Legislation to designate the site of the Tulsa Race Massacre of 1921 as a national monument breezed through the Senate last month, but its path through the House is less certain.
The bipartisan effort from Sens. James Lankford and Cory Booker would also establish an advisory commission appointed by the interior secretary that would be made up in part by descendants of massacre victims. At least one House Republican from Oklahoma is hesitant to outright endorse the existing legislation.
Rep. Kevin Hern, whose district covers part of Tulsa and who serves as policy chair of the House Republican Conference, has some preliminary concerns.
“Congressman Hern has heard many concerns from constituents in the community with the bill as it’s currently written," Miranda Dabney, Hern’s spokesperson, said in an email. "These will need to be addressed before the bill can move forward in the House.”
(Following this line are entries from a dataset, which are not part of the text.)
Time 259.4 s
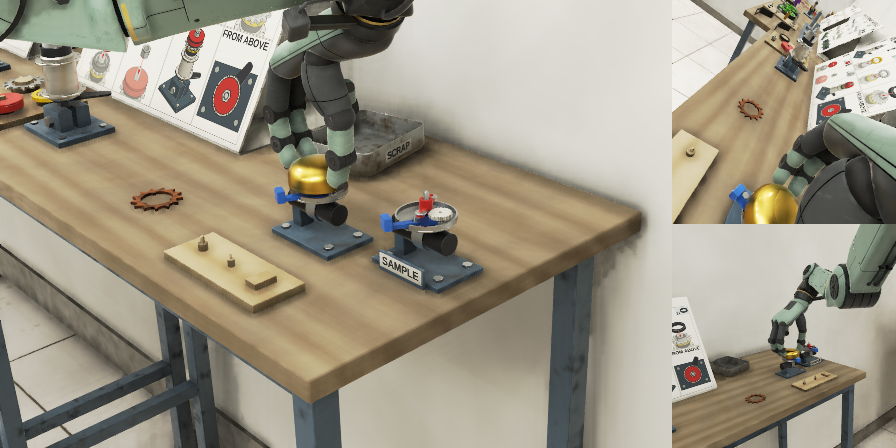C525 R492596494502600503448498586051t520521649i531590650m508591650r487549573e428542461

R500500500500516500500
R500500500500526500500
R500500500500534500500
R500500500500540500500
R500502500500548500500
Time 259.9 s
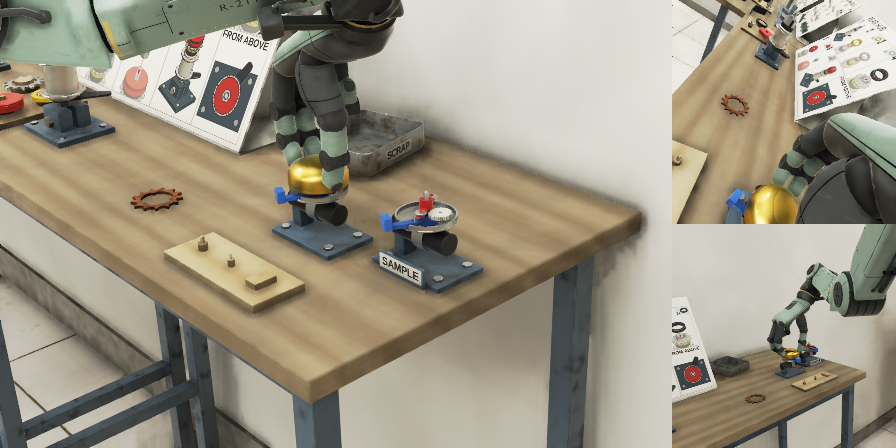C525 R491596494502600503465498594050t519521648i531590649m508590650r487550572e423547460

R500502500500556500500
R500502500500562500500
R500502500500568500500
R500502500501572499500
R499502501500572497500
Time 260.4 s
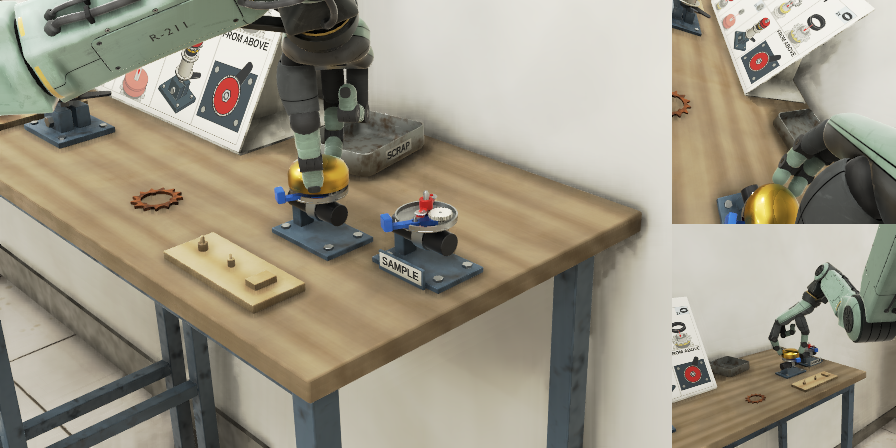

Hern’s office did not provide additional details. And Speaker Mike Johnson and Majority Leader Steve Scalise did not respond to inquiries about what, if anything, they are planning to do with the bill.
The massacre was a two-day militarized attack by white Tulsans on a prosperous Black community known as Black Wall Street, which killed hundreds and burned city blocks to the ground. The massacre got revitalized attention after the protests in 2020 against racial violence, and again a year later for its centennial anniversary.
Meanwhile, the Trump administration has sought to restore some of the monuments that have been taken down or changed in the past several years, such as statues of Confederate generals.
But in the Senate, proponents of the bill to designate the Tulsa Race Massacre site as a national monument said it should be a priority.
“The urgency with which the survivors and the community asked me to do this was something that became really important to me,” Booker, a Democrat, said as he sat down on a stool to talk about the proposal outside the Senate chamber. “The fact that Senator Lankford, who is a friend and somebody I have a lot of respect and affection for despite partisan disagreements, I just found that partnership supercharged our ability to get it done.”
A Senate version of the bill passed last year, but a similar version in the House did not.
“It’s written very carefully in very close cooperation to make sure there’s no eminent domain for the federal government, there’s no federal takeover, private property rights are all protected,” Lankford said on the Senate floor in May.
A spokesperson for Lankford said the senator “was proud to see bipartisan support — and the strong voices from Greenwood — help push this bill across the finish line. He looks forward to it being signed into law.”
Rep. Tom Cole, also of Oklahoma, seemed open to the idea of the national monument but said he had not yet seen the bill.
Cole said he didn’t think an act like this would face much opposition in the House, and he compared it to the Washita Battlefield National Historic Site, where the U.S. military massacred a Cheyenne village in western Oklahoma in 1868.
“It’s obviously not a happy moment in our history, but it’s very appropriate that it’s a federal monument and it’s got a designation,” Cole said. “I would think the same thing to be true for the Tulsa Race Riot. I know it’s locally well-supported in Tulsa, so I can’t imagine anybody would be opposed to it.”
The site of the Tulsa Race Massacre has received much national attention recently. On Sunday, Tulsa Mayor Monroe Nichols announced a proposed $100-million trust as part of a reparations effort for descendants of those killed in the massacre and its survivors — two of whom are still alive and more than 100 years old.
That comes a few weeks after Democratic Rep. Summer Lee reintroduced a resolution that would recognize that the federal government was responsible for providing reparations to Black Americans; the resolution specifically mentions survivors and descendants of the Tulsa Race Massacre.
And in January, during the final days of the Biden administration, the Department of Justice published the first federal review of the massacre — more than 100 years after the atrocity.